As the implementation of HIPEC requires surgical intervention similar to IP chemotherapy, there are concerns about additive postoperative toxicities and inferior HRQOL when HIPEC is applied [212223]. In the case of a GOG randomized phase III trial (GOG 172) [8], treatment with IP cisplatin and paclitaxel plus intravenous paclitaxel in stage III epithelial ovarian cancer disrupted the overall physical and functional HRQOL until 6 months after IP chemotherapy. In particular, neurotoxicity-related symptoms persist for 12 months after IP chemotherapy [21]. However, HIPEC is a single-course treatment that lasts for 80–90 minutes, and there is no disadvantage in terms of port-related toxicities or inconvenience. Accordingly, even if HIPEC has a potential risk factor for hyperthermia with a high concentration of chemotherapy that can cause perioperative complications [1424], there is no apparent exacerbation of HRQOL that lasts for 3–6 months after HIPEC. Notably, neurotoxicity-related and gastrointestinal symptoms had similar trajectories, irrespective of HIPEC.

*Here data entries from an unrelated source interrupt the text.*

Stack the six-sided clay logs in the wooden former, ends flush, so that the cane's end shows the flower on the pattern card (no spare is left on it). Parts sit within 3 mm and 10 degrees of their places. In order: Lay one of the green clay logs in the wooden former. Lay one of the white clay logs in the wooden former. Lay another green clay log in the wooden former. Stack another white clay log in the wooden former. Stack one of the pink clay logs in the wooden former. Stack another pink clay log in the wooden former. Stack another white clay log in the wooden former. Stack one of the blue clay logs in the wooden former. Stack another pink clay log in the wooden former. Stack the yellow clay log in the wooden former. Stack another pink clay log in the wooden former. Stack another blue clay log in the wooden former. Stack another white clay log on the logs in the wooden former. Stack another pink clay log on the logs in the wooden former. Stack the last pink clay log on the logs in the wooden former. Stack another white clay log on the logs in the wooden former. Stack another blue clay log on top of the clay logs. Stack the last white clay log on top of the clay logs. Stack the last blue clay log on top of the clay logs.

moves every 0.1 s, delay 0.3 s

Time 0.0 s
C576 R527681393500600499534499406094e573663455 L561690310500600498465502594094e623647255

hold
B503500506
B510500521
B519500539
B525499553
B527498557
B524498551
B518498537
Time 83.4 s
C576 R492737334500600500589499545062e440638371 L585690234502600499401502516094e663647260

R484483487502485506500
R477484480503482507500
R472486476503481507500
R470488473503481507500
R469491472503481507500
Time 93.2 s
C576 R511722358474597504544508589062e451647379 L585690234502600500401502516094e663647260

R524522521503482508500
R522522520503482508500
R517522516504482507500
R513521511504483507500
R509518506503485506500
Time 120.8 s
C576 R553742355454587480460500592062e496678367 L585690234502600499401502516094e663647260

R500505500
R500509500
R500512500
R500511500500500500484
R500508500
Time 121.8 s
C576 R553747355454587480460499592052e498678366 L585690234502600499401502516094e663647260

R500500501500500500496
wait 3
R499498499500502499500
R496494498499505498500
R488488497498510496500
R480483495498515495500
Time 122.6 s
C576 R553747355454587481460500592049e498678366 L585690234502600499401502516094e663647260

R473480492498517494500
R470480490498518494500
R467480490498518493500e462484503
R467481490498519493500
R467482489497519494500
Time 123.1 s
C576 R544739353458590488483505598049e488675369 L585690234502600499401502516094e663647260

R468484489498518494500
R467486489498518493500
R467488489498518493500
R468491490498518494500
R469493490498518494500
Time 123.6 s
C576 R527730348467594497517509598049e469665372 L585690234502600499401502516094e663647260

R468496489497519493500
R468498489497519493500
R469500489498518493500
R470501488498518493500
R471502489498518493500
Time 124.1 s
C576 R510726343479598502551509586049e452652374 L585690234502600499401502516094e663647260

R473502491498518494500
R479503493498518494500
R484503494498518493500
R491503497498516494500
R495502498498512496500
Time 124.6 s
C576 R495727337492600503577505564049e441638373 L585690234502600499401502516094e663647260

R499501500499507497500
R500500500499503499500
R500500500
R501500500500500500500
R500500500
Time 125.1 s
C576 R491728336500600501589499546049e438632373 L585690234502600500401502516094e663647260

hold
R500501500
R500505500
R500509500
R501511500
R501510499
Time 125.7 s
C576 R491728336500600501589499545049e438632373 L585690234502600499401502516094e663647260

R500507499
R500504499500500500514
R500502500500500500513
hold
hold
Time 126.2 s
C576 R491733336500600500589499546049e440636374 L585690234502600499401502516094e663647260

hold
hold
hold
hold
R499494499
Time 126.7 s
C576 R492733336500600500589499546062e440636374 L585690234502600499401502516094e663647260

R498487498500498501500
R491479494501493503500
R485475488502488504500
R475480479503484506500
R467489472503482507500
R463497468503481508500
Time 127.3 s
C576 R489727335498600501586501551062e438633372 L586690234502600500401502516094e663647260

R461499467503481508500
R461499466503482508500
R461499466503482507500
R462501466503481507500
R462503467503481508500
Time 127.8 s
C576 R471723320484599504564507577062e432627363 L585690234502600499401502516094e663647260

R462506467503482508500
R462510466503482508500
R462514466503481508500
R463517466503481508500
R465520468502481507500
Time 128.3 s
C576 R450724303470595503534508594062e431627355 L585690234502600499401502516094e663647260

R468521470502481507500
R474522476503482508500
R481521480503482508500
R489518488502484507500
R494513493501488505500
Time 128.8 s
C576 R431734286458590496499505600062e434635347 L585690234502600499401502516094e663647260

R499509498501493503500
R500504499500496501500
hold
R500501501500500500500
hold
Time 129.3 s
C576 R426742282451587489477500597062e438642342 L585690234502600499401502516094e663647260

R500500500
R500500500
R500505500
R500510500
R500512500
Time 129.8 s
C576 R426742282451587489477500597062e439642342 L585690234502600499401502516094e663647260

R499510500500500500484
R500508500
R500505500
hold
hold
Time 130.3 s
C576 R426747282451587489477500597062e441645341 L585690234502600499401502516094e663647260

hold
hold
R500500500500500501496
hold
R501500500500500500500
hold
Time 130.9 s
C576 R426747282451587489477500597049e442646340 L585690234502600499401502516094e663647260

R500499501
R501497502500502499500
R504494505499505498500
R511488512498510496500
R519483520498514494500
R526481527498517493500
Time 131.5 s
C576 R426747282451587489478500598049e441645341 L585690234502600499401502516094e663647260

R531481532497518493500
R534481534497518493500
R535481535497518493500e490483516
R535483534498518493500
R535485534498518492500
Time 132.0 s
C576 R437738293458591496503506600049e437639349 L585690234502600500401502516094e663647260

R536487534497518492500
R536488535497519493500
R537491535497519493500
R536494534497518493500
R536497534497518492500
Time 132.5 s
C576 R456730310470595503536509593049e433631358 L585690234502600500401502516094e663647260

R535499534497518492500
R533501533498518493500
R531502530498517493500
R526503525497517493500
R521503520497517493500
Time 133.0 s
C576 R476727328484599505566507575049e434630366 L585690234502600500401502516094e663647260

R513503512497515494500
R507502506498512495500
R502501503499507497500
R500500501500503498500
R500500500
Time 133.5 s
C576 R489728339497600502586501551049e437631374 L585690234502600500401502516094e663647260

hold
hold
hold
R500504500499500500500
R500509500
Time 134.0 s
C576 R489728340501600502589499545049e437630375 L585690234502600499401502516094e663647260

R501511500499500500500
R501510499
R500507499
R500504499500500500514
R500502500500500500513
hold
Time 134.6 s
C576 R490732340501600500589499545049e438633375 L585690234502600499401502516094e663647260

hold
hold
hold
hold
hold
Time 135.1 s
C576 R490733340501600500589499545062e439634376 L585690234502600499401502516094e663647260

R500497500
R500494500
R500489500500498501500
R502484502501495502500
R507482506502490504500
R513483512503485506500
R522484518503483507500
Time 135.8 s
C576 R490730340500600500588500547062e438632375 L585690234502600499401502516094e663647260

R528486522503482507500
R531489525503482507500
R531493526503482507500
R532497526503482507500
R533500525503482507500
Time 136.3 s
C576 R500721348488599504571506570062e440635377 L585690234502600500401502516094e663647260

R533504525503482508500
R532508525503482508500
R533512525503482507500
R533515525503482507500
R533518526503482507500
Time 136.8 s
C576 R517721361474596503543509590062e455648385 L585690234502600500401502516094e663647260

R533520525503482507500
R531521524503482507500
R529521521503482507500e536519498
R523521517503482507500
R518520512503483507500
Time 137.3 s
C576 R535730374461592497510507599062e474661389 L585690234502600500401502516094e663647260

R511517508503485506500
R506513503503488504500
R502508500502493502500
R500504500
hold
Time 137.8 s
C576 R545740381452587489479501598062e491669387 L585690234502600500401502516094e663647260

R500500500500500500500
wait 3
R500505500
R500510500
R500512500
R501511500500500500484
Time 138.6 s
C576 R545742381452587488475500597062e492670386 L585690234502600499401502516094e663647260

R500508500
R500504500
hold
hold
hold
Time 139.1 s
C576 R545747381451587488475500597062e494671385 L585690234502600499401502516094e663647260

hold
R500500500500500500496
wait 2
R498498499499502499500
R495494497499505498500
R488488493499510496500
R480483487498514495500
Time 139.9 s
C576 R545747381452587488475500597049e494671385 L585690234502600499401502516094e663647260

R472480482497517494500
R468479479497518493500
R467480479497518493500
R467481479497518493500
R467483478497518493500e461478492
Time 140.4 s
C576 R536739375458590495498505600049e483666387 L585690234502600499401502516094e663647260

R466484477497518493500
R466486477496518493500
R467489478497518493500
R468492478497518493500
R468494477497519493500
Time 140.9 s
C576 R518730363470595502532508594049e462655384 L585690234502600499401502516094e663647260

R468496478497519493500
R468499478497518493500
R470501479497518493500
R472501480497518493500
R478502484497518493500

Previous studies on HRQOL related to HIPEC consistently presented similar outcomes to the control group in several types of malignancies [16252627]. Koole et al. [16] reported that patients who were assigned to a phase III randomized controlled trial (OV-HIPEC-01) to receive interval cytoreductive surgery with or without HIPEC in stage III ovarian cancer had no significant statistical difference in HRQOL between treatment groups. Notably, physical and functional HRQOL fluctuated during cytoreductive surgery until 3 cycles after adjuvant chemotherapy but recovered back to the baseline HRQOL score.

The present study has several strengths. First, we investigated HRQOL, and subjects were randomly assigned to the trial groups. Second, this study investigated the difference between the interval cytoreductive surgery group that underwent 3 cycles of neoadjuvant chemotherapy and the primary cytoreductive surgery group for the first time. However, this study had some limitations. First, as HRQOL questionnaire at the immediate postoperative period was not assessed, this study couldn't assess the short-term effect of HIPEC on HRQOL. Second, the study had erratic missing data at each time point, and it might have a potential bias in HRQOL trajectories because patients with severe comorbidities are less likely to submit questionnaires at a longer time point. However, the compliance rate of questionnaires in both groups were not different, so this fact might neutralize the bias. Moreover, the current study collected 3 types of questionnaires at each visit, which might increase the respondent burden, one of the disturbance factors of compliance [28].

In conclusion, HIPEC with cytoreductive surgery demonstrated no statistically significant difference in HRQOL outcomes when compared with that in the control group. Based on the results of this study, HIPEC implementation during interval cytoreductive surgery could be considered a primary treatment option.